Wenzel stieß unzufrieden die Luft aus und starrte einen Augenblick lang zwischen den Ohren seines Pferdes nach vorne. »Wie ich hörte, hat die gelehrte Geistliche einen Brief aufgesetzt. Habt Ihr ihn bereits gelesen?«

Verdammt sollst du sein, Gesca. Und verdammt auch diese schwatzhafte Zofe. Was wusste Wenzel sonst noch? »Er wurde nicht in meine Obhut gegeben. Sie reichte ihn direkt Lady Ijada. Versiegelt.«

Wenzel winkte diesen Einwand abschätzig beiseite. »Gewiss hat man Euch doch darin unterwiesen, wie man mit so etwas zurechtkommt.«

»Was gewöhnliche Briefe betrifft, ja. Doch dieser stammt von einer Tempelzauberin. Ich will gar nicht herausfinden, was mit dem Brief geschehen kann — oder mit mir —, wenn ich mich daran zu schaffen mache.
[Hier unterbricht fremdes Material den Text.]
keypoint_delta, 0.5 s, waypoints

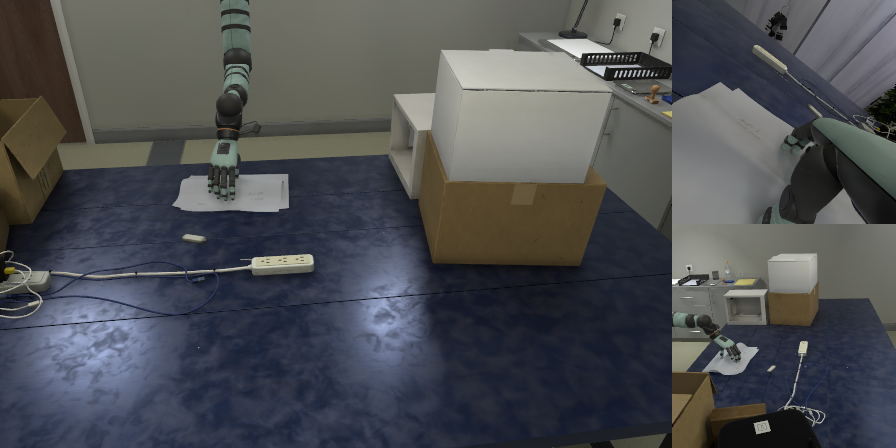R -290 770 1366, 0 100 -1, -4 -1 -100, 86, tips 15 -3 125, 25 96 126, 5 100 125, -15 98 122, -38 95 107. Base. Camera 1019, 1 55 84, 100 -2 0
Vielleicht in Flammen aufgehen.« Er überließ es Wenzel, sich zu überlegen, ob damit der Brief gemeint war oder Ingrey selbst. »Ihn an Hetwar weiterzuleiten, würde zusätzliche Schwierigkeiten aufwerfen. Zumindest brauchte er einen weiteren Tempelzauberer, um ihn zu öffnen. Und selbst dem königlichen Siegelbewahrer dürfte es schwer fallen, einen Tempelzauberer dazu zu bringen, einen Brief an das Oberhaupt seines eigenen Ordens auszuspionieren.«

»Also benötigt er einen abtrünnigen Zauberer.« Auf Ingreys empörten Gesichtsausdruck hin verteidigte sich der Graf: »Nun, Ihr müsst Hetwar zugestehen, dass er einen solchen finden kann, wenn überhaupt irgendjemand — und wenn es ihm so beliebt.«

»Wenn sich diese hypothetischen Zauberer weiterhin so vermehren, müssen wir sie bald wie die Schinken an die Dachsparren hängen, um Platz zu schaffen.« Allerdings fiel Ingrey mit Unbehagen ein, dass ja auch noch sein eigenartiger Bann hinzukam.

Wenzel nickte knapp und unzufrieden und schwieg dann eine Weile. »Nun, wo wir gerade von Schinken sprechen«, fuhr er schließlich fort, und seine Stimme hatte einen unverbindlichen Plauderton angenommen. »Ihr müsst nicht annehmen, Vetter, dass Ihr ein besonders guter Lügner seid. Es ist nur so, dass selten jemand wagemutig genug ist, Euch einer Lüge zu bezichtigen. Aus diesem Grunde habt Ihr womöglich eine etwas schmeichelhafte Vorstellung davon entwickelt, wie gut Ihr es versteht, die Wahrheit zu verbergen.« Seine Stimme wurde härter. »Was ist in diesem Gemach im Obergeschoss tatsächlich geschehen?«

»Wenn ich mehr darüber zu berichten hätte, wäre es meine Pflicht, Lord Hetwar als Erstem davon zu erzählen.«

Wenzel hob die Augenbrauen. »Ach, ist das so? Als Erstes, aber … noch nicht jetzt? Zufällig habe ich Eure Briefe an Hetwar zu lesen bekommen. Die Zahl der Dinge, die nicht darin erwähnt waren, ist durchaus bemerkenswert, wie sich allmählich zeigt. Zauberinnen, eigenartiger Lärm. Halbes Ertrinken. Euer romantischer Stellvertreter Gesca ist sogar der Ansicht, Ihr hättet Euch verliebt, was ebenfalls — wenn auch verständlicherweise — in Euren Schreiben nicht erwähnt wird.«

Ingrey errötete. »Briefe können verloren gehen. Oder in falsche Hände geraten.« Er funkelte den Grafen an.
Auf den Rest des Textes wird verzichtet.